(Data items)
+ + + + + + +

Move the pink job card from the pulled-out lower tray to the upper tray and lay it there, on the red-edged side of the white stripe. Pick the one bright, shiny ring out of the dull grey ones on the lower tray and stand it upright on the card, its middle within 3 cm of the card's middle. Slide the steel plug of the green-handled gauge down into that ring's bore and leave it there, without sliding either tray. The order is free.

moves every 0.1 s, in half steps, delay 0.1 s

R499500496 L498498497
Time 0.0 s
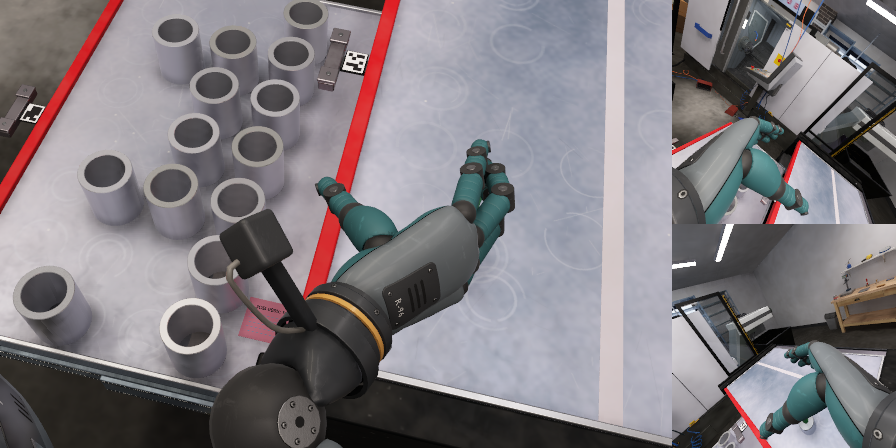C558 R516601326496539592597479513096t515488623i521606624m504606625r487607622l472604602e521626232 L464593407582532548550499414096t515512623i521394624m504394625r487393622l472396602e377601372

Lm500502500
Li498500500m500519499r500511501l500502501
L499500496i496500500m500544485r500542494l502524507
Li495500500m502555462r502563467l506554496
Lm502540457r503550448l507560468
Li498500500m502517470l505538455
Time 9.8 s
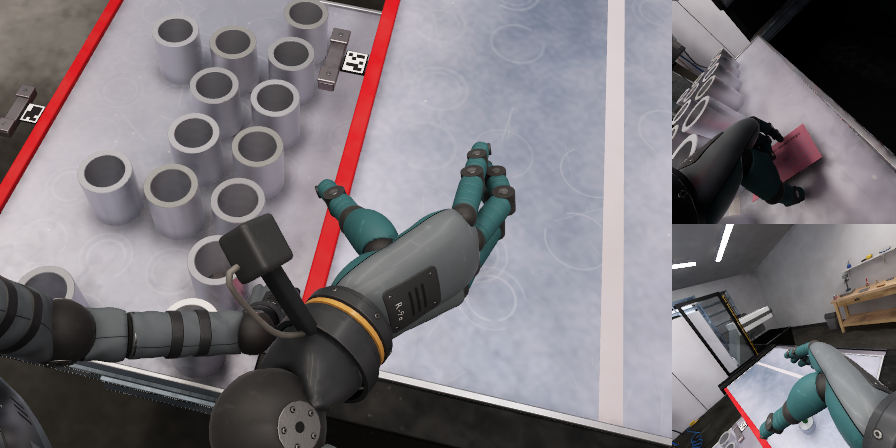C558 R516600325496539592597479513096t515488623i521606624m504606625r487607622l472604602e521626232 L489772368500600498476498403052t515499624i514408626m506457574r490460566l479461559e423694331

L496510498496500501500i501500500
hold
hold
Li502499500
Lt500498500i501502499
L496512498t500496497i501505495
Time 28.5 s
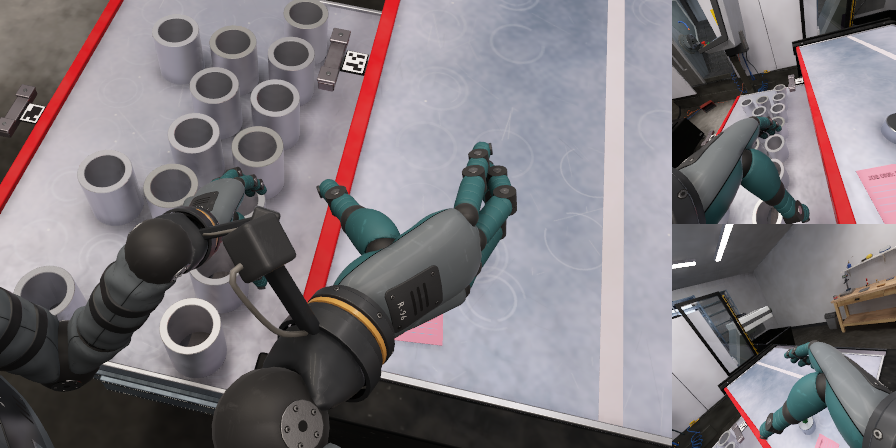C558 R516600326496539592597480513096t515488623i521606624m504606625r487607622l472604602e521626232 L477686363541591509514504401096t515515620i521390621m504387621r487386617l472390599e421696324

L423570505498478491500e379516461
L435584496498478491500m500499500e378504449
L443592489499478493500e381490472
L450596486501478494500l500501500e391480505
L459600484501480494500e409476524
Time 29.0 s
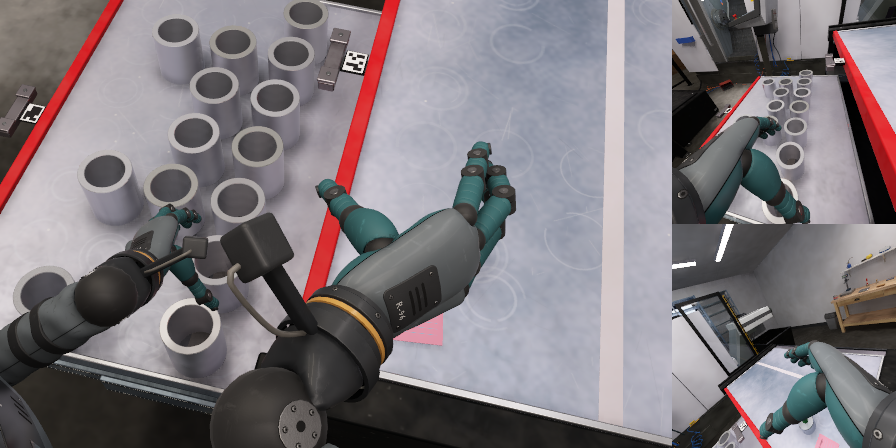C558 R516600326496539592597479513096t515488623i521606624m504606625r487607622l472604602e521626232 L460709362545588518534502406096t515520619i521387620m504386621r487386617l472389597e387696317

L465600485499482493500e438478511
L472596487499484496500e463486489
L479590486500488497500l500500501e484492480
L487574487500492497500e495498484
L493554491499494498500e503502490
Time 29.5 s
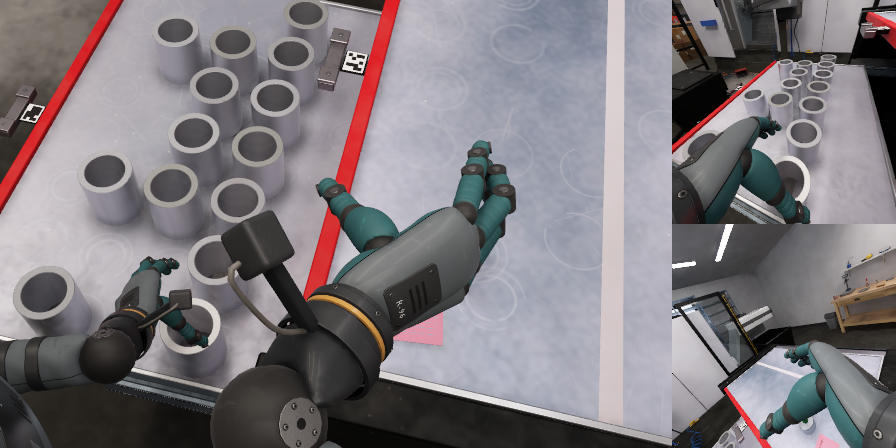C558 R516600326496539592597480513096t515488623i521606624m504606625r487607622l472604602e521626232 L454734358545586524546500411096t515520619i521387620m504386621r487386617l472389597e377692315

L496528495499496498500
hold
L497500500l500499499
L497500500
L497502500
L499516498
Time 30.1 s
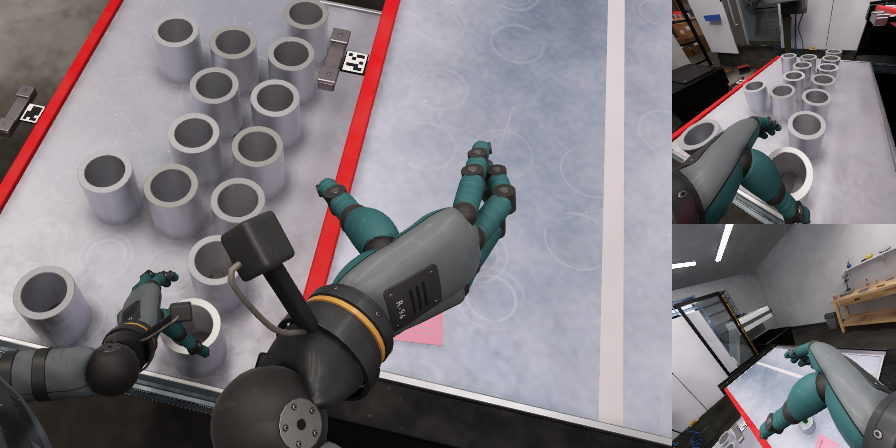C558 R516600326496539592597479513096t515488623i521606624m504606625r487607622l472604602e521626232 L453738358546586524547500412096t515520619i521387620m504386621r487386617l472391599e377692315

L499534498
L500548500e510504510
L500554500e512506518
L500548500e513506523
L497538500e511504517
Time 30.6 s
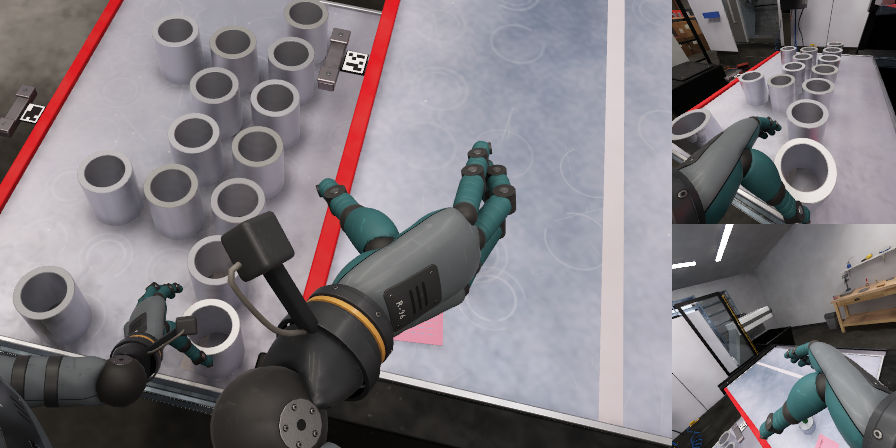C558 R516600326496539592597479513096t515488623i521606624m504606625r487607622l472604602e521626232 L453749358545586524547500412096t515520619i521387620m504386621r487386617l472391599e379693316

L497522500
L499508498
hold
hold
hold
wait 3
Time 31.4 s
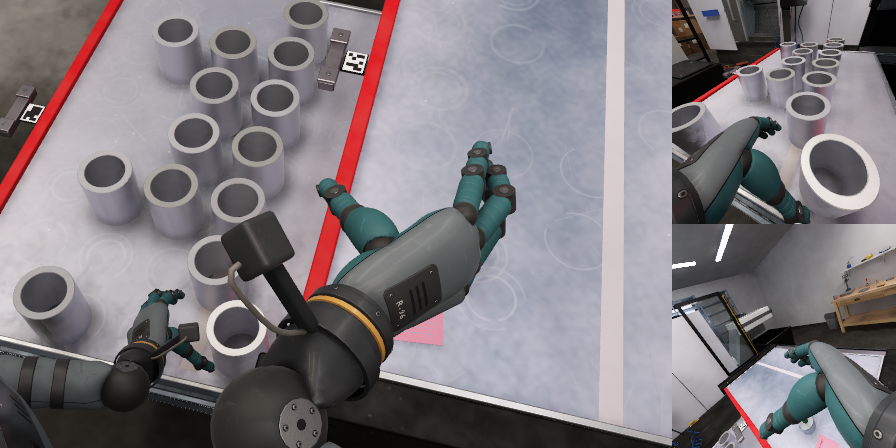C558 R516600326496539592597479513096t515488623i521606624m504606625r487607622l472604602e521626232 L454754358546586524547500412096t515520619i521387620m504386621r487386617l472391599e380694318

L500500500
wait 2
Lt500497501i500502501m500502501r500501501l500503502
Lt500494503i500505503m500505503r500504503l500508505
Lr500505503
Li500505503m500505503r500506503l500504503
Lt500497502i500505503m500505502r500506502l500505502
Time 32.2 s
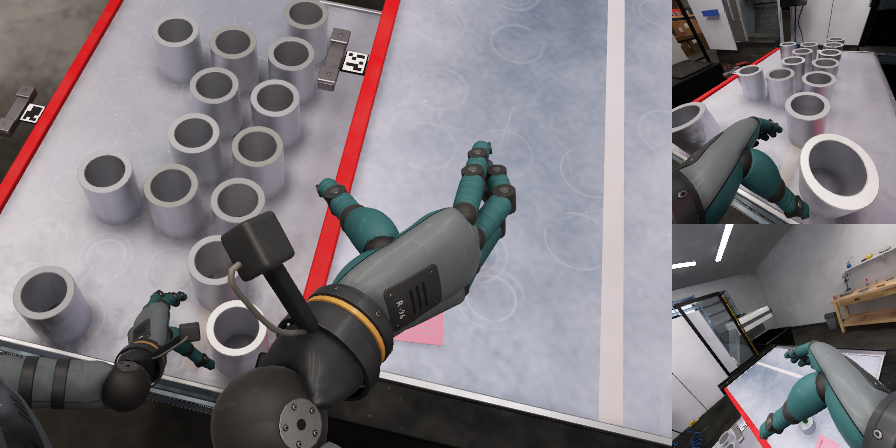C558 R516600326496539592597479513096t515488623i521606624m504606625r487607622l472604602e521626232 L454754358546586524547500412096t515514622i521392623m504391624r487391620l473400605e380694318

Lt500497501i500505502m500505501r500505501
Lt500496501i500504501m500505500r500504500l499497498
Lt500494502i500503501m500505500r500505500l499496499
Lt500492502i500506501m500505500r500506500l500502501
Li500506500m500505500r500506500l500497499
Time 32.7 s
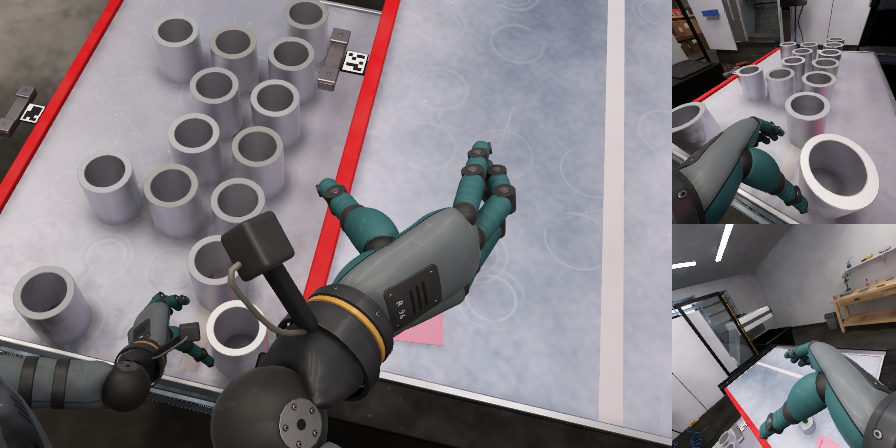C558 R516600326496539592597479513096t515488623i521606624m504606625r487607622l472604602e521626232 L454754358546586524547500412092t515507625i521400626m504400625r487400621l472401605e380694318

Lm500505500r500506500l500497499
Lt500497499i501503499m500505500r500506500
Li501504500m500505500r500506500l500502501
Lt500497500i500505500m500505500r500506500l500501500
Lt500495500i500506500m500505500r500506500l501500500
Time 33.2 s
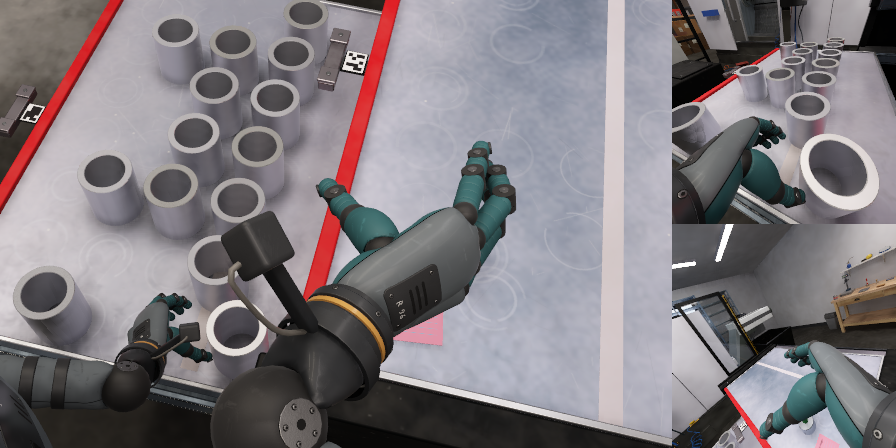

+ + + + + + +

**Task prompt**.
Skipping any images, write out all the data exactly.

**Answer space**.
Move the pink job card from the pulled-out lower tray to the upper tray and lay it there, on the red-edged side of the white stripe. Pick the one bright, shiny ring out of the dull grey ones on the lower tray and stand it upright on the card, its middle within 3 cm of the card's middle. Slide the steel plug of the green-handled gauge down into that ring's bore and leave it there, without sliding either tray. The order is free.

moves every 0.1 s, in half steps, delay 0.1 s

R499500496 L498498497
Time 0.0 s
C558 R516601326496539592597479513096t515488623i521606624m504606625r487607622l472604602e521626232 L464593407582532548550499414096t515512623i521394624m504394625r487393622l472396602e377601372

Lm500502500
Li498500500m500519499r500511501l500502501
L499500496i496500500m500544485r500542494l502524507
Li495500500m502555462r502563467l506554496
Lm502540457r503550448l507560468
Li498500500m502517470l505538455
Time 9.8 s
C558 R516600325496539592597479513096t515488623i521606624m504606625r487607622l472604602e521626232 L489772368500600498476498403052t515499624i514408626m506457574r490460566l479461559e423694331

L496510498496500501500i501500500
hold
hold
Li502499500
Lt500498500i501502499
L496512498t500496497i501505495
Time 28.5 s
C558 R516600326496539592597480513096t515488623i521606624m504606625r487607622l472604602e521626232 L477686363541591509514504401096t515515620i521390621m504387621r487386617l472390599e421696324

L423570505498478491500e379516461
L435584496498478491500m500499500e378504449
L443592489499478493500e381490472
L450596486501478494500l500501500e391480505
L459600484501480494500e409476524
Time 29.0 s
C558 R516600326496539592597479513096t515488623i521606624m504606625r487607622l472604602e521626232 L460709362545588518534502406096t515520619i521387620m504386621r487386617l472389597e387696317

L465600485499482493500e438478511
L472596487499484496500e463486489
L479590486500488497500l500500501e484492480
L487574487500492497500e495498484
L493554491499494498500e503502490
Time 29.5 s
C558 R516600326496539592597480513096t515488623i521606624m504606625r487607622l472604602e521626232 L454734358545586524546500411096t515520619i521387620m504386621r487386617l472389597e377692315

L496528495499496498500
hold
L497500500l500499499
L497500500
L497502500
L499516498
Time 30.1 s
C558 R516600326496539592597479513096t515488623i521606624m504606625r487607622l472604602e521626232 L453738358546586524547500412096t515520619i521387620m504386621r487386617l472391599e377692315

L499534498
L500548500e510504510
L500554500e512506518
L500548500e513506523
L497538500e511504517
Time 30.6 s
C558 R516600326496539592597479513096t515488623i521606624m504606625r487607622l472604602e521626232 L453749358545586524547500412096t515520619i521387620m504386621r487386617l472391599e379693316

L497522500
L499508498
hold
hold
hold
wait 3
Time 31.4 s
C558 R516600326496539592597479513096t515488623i521606624m504606625r487607622l472604602e521626232 L454754358546586524547500412096t515520619i521387620m504386621r487386617l472391599e380694318

L500500500
wait 2
Lt500497501i500502501m500502501r500501501l500503502
Lt500494503i500505503m500505503r500504503l500508505
Lr500505503
Li500505503m500505503r500506503l500504503
Lt500497502i500505503m500505502r500506502l500505502
Time 32.2 s
C558 R516600326496539592597479513096t515488623i521606624m504606625r487607622l472604602e521626232 L454754358546586524547500412096t515514622i521392623m504391624r487391620l473400605e380694318

Lt500497501i500505502m500505501r500505501
Lt500496501i500504501m500505500r500504500l499497498
Lt500494502i500503501m500505500r500505500l499496499
Lt500492502i500506501m500505500r500506500l500502501
Li500506500m500505500r500506500l500497499
Time 32.7 s
C558 R516600326496539592597479513096t515488623i521606624m504606625r487607622l472604602e521626232 L454754358546586524547500412092t515507625i521400626m504400625r487400621l472401605e380694318

Lm500505500r500506500l500497499
Lt500497499i501503499m500505500r500506500
Li501504500m500505500r500506500l500502501
Lt500497500i500505500m500505500r500506500l500501500
Lt500495500i500506500m500505500r500506500l501500500
Time 33.2 s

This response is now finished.